Helen Maroulis, M.B., B.S.1, G. Michael Halmagyi, F.R.A.C.P.2, Robert Heard, F.R.A.C.P.3, and Raymond J. Cook, F.R.A.C.S.1
1Department of Neurosurgery, Royal North Shore Hospital; 2Department of Neurology, Royal Prince Alfred Hospital, Sydney, Australia; and 3Department of Neurology, Gosford Hospital, Gosford, Australia
Abbreviations used in this paper: ICP = intracranial pressure; SAS = sylvian aqueduct syndrome; VP = ventriculoperitoneal.

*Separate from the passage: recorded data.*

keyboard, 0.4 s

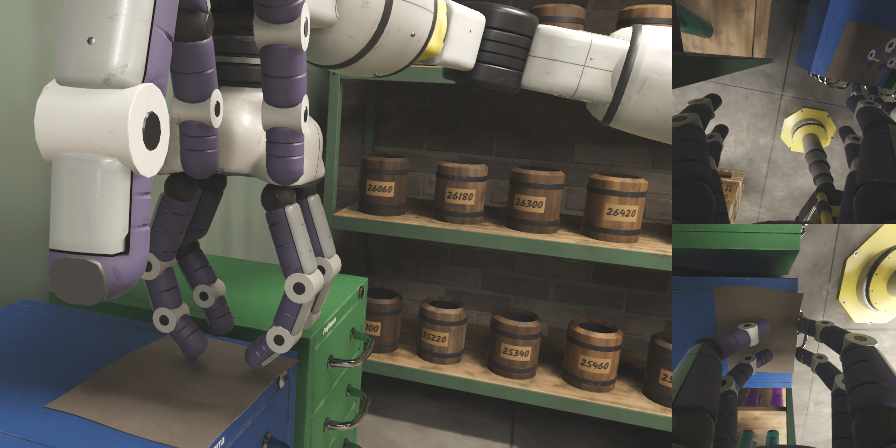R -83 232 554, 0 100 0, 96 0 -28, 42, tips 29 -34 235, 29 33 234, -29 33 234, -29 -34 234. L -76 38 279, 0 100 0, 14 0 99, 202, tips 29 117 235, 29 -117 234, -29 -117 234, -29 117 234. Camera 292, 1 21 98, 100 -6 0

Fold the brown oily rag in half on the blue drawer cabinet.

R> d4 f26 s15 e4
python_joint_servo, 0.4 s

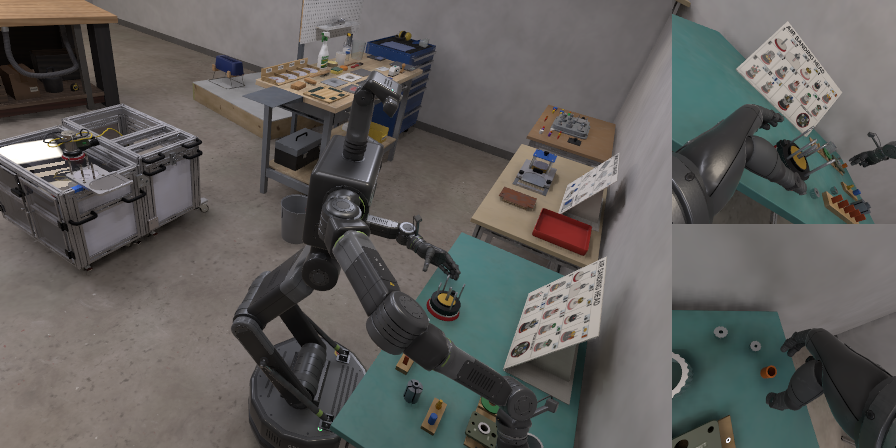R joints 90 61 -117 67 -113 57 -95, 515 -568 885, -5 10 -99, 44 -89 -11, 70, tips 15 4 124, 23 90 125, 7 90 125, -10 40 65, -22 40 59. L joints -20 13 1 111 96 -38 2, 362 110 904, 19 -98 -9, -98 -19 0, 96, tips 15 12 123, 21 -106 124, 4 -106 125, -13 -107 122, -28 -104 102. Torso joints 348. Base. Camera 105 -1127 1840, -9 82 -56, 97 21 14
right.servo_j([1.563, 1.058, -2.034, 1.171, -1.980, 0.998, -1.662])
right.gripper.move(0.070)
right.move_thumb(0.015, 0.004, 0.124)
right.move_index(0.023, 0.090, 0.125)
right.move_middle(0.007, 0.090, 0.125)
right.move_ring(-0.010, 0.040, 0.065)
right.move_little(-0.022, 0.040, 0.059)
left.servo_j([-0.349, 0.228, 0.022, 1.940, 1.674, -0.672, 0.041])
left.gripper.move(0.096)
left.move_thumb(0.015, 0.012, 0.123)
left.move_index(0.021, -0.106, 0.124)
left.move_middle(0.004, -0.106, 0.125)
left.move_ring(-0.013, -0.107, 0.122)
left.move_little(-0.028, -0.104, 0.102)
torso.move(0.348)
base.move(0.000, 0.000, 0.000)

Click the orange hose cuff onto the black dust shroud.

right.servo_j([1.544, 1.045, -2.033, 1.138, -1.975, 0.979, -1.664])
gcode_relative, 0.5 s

Address correspondence to: G. Michael Halmagyi, M.D., Neurology Department, Royal Prince Alfred Hospital, Camperdown, NSW-2050, Sydney, Australia. email:
Michael@icn.usyd.edu.au.
DOI: 10.3171/JNS/2008/109/11/0939
The authors report on 3 patients who developed sylvian aqueduct syndrome (SAS) in the context of shunt dysfunction and slit ventricles. All 3 patients had received shunts for adult onset hydrocephalus due to aqueduct stenosis and were stable for years before presenting with loss of upward gaze, convergence-retraction nystagmus, and slit ventricles, all due to shunt overdrainage. All 3 improved after either shunt revision or a third ventriculostomy procedure. Although it is well known that SAS can be caused by shunt blockage producing a transtentorial pressure gradient, these cases emphasize that an identical clinical pattern can occur with a reverse transtentorial pressure gradient and slit ventricles due to shunt overdrainage. The authors propose a simple management plan for patients with shunted hydrocephalus who develop SAS.